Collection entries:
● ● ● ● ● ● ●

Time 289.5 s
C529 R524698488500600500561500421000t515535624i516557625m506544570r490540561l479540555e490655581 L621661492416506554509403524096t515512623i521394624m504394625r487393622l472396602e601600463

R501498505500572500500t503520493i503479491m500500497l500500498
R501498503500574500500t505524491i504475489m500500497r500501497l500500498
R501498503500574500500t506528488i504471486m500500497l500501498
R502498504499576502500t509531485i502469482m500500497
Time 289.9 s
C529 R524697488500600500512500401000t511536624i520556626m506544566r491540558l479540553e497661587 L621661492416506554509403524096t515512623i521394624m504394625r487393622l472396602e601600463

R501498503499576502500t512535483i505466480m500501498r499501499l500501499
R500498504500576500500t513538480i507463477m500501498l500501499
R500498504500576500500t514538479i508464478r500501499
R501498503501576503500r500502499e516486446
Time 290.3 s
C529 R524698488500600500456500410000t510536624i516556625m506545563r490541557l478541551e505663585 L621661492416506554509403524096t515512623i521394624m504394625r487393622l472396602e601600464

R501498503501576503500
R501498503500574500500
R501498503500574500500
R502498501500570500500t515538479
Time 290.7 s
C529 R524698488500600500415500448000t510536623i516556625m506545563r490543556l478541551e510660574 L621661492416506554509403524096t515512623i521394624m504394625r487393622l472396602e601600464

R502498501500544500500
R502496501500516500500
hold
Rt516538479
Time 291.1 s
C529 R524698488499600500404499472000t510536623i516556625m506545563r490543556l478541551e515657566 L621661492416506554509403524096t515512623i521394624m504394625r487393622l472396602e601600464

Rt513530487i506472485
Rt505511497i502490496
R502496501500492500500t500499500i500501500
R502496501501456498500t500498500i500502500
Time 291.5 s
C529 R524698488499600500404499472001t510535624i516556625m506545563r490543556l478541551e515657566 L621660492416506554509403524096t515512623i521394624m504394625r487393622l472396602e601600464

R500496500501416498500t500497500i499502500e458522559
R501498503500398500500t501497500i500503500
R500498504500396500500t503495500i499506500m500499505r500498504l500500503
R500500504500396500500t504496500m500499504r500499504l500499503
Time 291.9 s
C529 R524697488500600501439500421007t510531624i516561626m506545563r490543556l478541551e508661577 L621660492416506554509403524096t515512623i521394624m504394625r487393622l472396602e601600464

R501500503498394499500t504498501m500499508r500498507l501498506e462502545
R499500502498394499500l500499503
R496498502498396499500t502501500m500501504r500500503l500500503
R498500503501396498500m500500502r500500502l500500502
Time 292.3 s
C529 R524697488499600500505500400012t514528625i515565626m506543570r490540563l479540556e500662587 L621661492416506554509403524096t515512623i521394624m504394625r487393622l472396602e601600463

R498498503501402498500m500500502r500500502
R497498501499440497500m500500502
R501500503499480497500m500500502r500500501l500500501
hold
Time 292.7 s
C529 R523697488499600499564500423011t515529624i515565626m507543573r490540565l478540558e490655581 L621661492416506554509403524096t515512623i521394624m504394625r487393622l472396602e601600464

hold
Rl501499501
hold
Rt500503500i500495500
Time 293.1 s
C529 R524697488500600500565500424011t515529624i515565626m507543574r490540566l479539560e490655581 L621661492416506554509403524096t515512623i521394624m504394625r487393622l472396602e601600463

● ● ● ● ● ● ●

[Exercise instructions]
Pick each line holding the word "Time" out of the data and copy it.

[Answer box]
Time 289.5 s
Time 289.9 s
Time 290.3 s
Time 290.7 s
Time 291.1 s
Time 291.5 s
Time 291.9 s
Time 292.3 s
Time 292.7 s
Time 293.1 s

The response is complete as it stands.